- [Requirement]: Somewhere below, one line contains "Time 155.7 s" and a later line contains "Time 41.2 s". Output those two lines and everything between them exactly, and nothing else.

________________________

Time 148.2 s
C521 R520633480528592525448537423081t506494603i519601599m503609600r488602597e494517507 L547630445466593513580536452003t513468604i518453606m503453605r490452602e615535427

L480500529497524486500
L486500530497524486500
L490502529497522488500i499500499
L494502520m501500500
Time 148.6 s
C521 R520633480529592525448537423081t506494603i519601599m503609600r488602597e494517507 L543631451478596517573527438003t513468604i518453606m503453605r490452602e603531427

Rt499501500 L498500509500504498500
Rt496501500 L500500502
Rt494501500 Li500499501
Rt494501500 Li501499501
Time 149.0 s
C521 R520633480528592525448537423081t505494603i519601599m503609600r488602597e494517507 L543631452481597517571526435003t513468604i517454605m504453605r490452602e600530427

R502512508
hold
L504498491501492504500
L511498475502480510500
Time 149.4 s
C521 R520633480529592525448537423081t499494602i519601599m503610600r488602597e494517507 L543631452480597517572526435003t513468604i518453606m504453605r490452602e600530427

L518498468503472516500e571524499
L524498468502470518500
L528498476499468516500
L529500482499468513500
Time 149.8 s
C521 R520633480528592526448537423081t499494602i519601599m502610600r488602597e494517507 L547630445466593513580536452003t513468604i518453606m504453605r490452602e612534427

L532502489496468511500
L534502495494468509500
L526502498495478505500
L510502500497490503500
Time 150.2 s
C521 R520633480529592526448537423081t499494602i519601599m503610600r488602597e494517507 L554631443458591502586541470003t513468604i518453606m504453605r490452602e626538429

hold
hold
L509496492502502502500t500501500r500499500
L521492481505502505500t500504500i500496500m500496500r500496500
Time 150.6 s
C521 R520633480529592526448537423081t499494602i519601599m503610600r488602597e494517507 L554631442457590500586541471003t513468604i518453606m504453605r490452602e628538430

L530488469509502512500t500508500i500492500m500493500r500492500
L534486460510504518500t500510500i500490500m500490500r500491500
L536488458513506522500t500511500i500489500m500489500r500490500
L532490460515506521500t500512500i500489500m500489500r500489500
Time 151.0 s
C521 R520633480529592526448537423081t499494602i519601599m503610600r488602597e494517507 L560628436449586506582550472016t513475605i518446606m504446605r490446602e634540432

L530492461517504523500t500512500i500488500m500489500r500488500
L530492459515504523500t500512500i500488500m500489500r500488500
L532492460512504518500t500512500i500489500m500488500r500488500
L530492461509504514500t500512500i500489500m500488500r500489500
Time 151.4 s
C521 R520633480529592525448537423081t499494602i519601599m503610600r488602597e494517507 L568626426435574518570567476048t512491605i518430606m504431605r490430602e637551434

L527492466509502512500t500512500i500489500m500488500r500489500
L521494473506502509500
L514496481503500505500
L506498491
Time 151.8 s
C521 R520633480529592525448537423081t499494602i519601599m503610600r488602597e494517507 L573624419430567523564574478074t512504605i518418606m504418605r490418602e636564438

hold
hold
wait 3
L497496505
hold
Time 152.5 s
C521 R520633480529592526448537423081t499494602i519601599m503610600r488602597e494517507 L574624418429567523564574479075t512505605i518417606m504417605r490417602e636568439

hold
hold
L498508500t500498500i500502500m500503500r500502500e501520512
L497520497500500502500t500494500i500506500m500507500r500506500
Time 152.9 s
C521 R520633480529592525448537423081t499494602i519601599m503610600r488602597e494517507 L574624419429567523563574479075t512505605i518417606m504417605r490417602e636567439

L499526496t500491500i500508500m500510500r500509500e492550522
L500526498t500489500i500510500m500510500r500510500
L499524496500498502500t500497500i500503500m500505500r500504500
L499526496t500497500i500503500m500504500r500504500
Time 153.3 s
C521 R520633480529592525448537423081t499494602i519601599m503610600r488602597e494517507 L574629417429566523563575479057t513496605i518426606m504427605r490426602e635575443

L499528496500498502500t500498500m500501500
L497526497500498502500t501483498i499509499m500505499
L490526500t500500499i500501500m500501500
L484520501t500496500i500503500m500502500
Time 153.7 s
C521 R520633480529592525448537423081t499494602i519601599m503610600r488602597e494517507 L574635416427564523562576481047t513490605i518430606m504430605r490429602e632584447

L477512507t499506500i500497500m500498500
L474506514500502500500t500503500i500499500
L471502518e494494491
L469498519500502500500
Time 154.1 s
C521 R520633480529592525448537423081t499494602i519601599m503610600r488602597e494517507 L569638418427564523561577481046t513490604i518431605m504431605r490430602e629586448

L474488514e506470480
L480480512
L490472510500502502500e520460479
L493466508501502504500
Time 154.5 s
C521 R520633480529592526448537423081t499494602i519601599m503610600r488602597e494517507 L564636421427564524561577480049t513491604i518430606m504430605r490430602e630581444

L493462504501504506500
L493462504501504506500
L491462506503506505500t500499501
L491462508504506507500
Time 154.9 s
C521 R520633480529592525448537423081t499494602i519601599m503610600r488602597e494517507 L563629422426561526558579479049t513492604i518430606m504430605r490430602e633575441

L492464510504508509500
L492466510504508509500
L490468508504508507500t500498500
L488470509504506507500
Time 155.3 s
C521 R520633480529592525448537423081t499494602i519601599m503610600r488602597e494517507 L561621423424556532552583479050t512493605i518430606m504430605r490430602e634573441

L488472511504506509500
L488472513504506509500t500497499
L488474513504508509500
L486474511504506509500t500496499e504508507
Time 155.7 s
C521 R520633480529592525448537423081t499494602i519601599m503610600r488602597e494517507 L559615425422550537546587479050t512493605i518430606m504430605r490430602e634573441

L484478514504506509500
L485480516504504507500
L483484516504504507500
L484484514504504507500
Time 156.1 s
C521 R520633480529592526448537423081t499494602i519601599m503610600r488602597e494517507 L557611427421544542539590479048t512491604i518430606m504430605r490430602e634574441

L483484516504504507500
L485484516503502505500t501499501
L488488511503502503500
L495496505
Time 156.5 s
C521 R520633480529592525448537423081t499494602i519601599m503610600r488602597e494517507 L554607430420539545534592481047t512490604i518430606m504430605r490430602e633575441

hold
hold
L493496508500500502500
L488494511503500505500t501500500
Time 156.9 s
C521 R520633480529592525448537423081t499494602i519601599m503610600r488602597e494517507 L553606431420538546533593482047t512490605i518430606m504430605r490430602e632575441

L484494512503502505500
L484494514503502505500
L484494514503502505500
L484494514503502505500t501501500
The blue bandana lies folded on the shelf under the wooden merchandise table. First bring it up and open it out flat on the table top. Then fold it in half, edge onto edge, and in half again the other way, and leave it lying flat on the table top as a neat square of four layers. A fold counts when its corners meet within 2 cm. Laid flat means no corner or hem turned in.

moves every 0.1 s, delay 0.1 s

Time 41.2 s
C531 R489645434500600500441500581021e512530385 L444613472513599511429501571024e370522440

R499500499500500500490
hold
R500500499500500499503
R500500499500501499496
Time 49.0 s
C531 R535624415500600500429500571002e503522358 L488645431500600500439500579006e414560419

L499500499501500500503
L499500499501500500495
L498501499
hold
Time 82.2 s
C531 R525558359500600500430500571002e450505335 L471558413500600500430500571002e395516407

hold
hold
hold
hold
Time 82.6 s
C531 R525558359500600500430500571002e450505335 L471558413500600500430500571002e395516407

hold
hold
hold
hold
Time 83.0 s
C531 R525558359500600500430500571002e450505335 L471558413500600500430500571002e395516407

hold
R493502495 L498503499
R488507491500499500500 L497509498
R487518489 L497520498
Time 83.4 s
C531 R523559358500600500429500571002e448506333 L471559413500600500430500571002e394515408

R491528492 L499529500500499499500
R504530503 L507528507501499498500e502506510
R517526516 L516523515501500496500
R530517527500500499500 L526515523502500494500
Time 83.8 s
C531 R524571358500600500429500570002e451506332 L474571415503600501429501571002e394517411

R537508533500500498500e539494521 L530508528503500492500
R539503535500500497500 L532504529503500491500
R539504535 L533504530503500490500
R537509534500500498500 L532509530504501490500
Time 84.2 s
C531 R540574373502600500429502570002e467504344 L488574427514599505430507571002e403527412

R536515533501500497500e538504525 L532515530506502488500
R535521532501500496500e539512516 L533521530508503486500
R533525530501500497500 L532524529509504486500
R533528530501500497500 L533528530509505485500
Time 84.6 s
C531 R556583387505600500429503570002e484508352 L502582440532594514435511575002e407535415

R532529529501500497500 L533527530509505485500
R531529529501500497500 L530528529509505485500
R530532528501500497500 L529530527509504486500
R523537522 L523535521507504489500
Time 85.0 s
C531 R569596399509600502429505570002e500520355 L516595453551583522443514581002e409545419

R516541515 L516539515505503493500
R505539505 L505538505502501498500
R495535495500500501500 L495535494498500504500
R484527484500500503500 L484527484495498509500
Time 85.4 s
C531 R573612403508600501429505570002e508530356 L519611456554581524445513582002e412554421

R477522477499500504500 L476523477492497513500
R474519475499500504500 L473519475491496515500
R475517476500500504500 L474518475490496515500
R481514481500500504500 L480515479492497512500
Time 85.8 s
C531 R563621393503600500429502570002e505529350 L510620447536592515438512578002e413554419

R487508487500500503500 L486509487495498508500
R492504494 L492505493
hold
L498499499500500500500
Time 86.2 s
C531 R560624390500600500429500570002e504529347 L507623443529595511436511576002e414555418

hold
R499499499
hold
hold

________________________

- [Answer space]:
Time 155.7 s
C521 R520633480529592525448537423081t499494602i519601599m503610600r488602597e494517507 L559615425422550537546587479050t512493605i518430606m504430605r490430602e634573441

L484478514504506509500
L485480516504504507500
L483484516504504507500
L484484514504504507500
Time 156.1 s
C521 R520633480529592526448537423081t499494602i519601599m503610600r488602597e494517507 L557611427421544542539590479048t512491604i518430606m504430605r490430602e634574441

L483484516504504507500
L485484516503502505500t501499501
L488488511503502503500
L495496505
Time 156.5 s
C521 R520633480529592525448537423081t499494602i519601599m503610600r488602597e494517507 L554607430420539545534592481047t512490604i518430606m504430605r490430602e633575441

hold
hold
L493496508500500502500
L488494511503500505500t501500500
Time 156.9 s
C521 R520633480529592525448537423081t499494602i519601599m503610600r488602597e494517507 L553606431420538546533593482047t512490605i518430606m504430605r490430602e632575441

L484494512503502505500
L484494514503502505500
L484494514503502505500
L484494514503502505500t501501500
The blue bandana lies folded on the shelf under the wooden merchandise table. First bring it up and open it out flat on the table top. Then fold it in half, edge onto edge, and in half again the other way, and leave it lying flat on the table top as a neat square of four layers. A fold counts when its corners meet within 2 cm. Laid flat means no corner or hem turned in.

moves every 0.1 s, delay 0.1 s

Time 41.2 s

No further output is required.